If, a few months ago, the prevailing assumption among investors was that artificial intelligence (AI) would deliver widespread efficiency gains for companies, the market has recently shown greater caution and begun to move away from firms whose businesses could be rendered unviable by the technology.
In this shift, software companies and those with high levels of intangible assets on their balance sheets have been penalized by investors, while major financial institutions are beginning to recommend stock portfolios more closely tied to the “old economy”—companies with balance sheets weighted toward physical assets and low obsolescence.
Market sensitivity to AI-related narratives has increased in recent days. On Monday, a report published by Citrini Research outlined the risks facing “software as a service” (SaaS) companies amid the rapid development of AI.
The performance of software-related stocks over the past month reflects growing investor concerns. Shares of Atlassian have fallen 47.18%; Palantir, 18.12%; Adobe, 14.82%; Autodesk, 17.67%; Nowstock, 20.93%; Workday, 31.14%; and Intuit, 33.41%.
In this environment, the strategy known as Halo (“Heavy Assets, Low Obsolescence”) has been gaining ground in the market. According to Goldman Sachs, higher real interest rates in the post-pandemic period, geopolitical fragmentation and the restructuring of supply chains have shifted stock market leadership back toward companies with productive and tangible assets.
“Markets are valuing capacity, networks, infrastructure and engineering complexity—assets that are expensive to replicate and less exposed to technological obsolescence,” note strategists Guillaume Jaisson, Peter Oppenheimer, Sharon Bell and Giovanni Ferrannini of the U.S. bank.
In addition, AI has added what Goldman describes as a double pressure on equity markets, breaking the dominance of traditional sectors of the past decade, such as software, while turning some “asset-light” companies into some of the largest cash spenders. This is the case of OpenAI, which plans to invest about $600 billion in computing capacity by 2030.
In this context, a “capital-intensive” stock basket created by Goldman has outperformed its “capital-light” basket by 35% since last year, “as the amount of tangible assets has become a determining factor for valuations and stock returns,” the strategists say.
The model was originally designed for European equities. In the “capital-intensive” classification are companies from the utilities, basic resources and industrial sectors, as well as airlines, defense, transportation, luxury and certain consumer subsectors. The “capital-light” classification includes stocks from the software, media, internet and services sectors.
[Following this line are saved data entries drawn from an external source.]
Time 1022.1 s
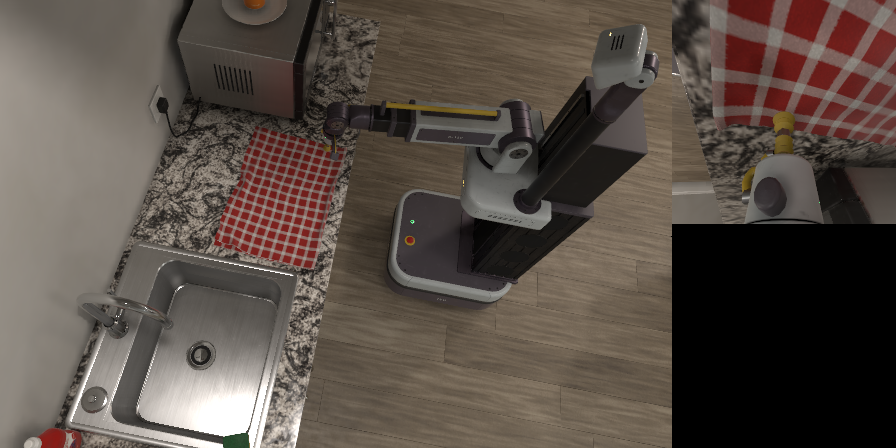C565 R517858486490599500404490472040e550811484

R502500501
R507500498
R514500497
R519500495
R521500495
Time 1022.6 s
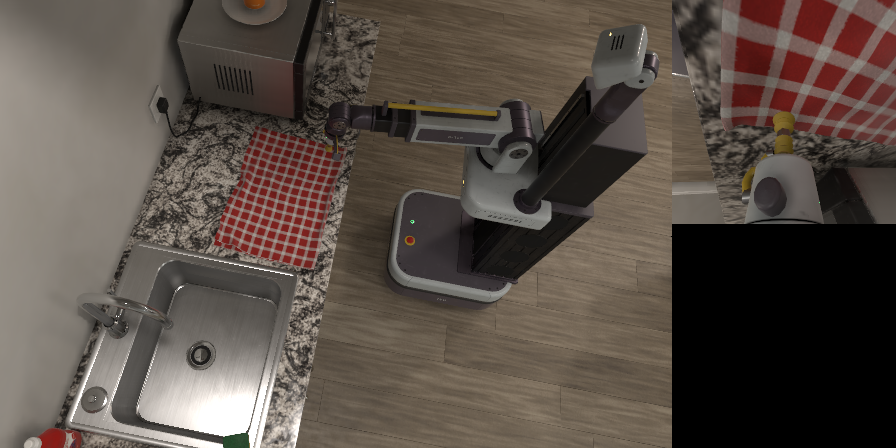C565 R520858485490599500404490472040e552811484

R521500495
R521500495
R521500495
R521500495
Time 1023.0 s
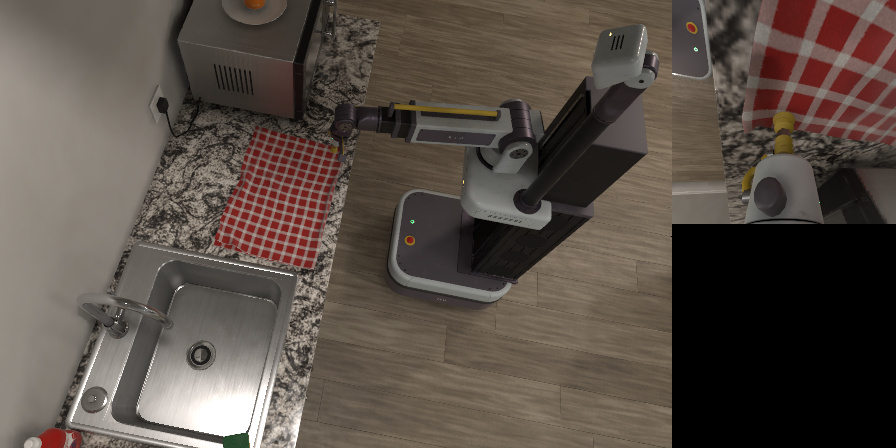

For Goldman Sachs, diversification into these sectors—although the short-term rotation has been sharp—is not yet excessive. “Long-term positioning suggests room for further investment.”
The initiative has also reached the Brazilian market, and the equity team at Santander Brasil believes the global movement is likely to benefit the local stock exchange, where many leading companies align with the characteristics sought by foreign investors.
“The question is no longer who benefits from AI—but who can be disrupted by it. Investors are now testing the survival and durability of competitive advantages,” wrote the Santander team led by Aline Cardoso. “We are already seeing early signs of a rotation from digital to physical.”
According to Santander, the movement is also becoming a geographic story. “AI is commodity-intensive—energy, copper, infrastructure—which favors emerging markets,” the team says. In a ranking based on adherence to Halo characteristics, the Ibovespa would trail only stocks in Taiwan and South Korea.
The team also created a “Halo basket” for Brazilian equities with ten names that, in the bank’s assessment, combine a high base of tangible assets, low obsolescence, operational momentum and valuations with upside potential. The basket includes Axia, Copasa, Orizon, Brava Energia, Prio, Cyrela, Direcional, Telefônica Brasil, Aura Minerals and Vale.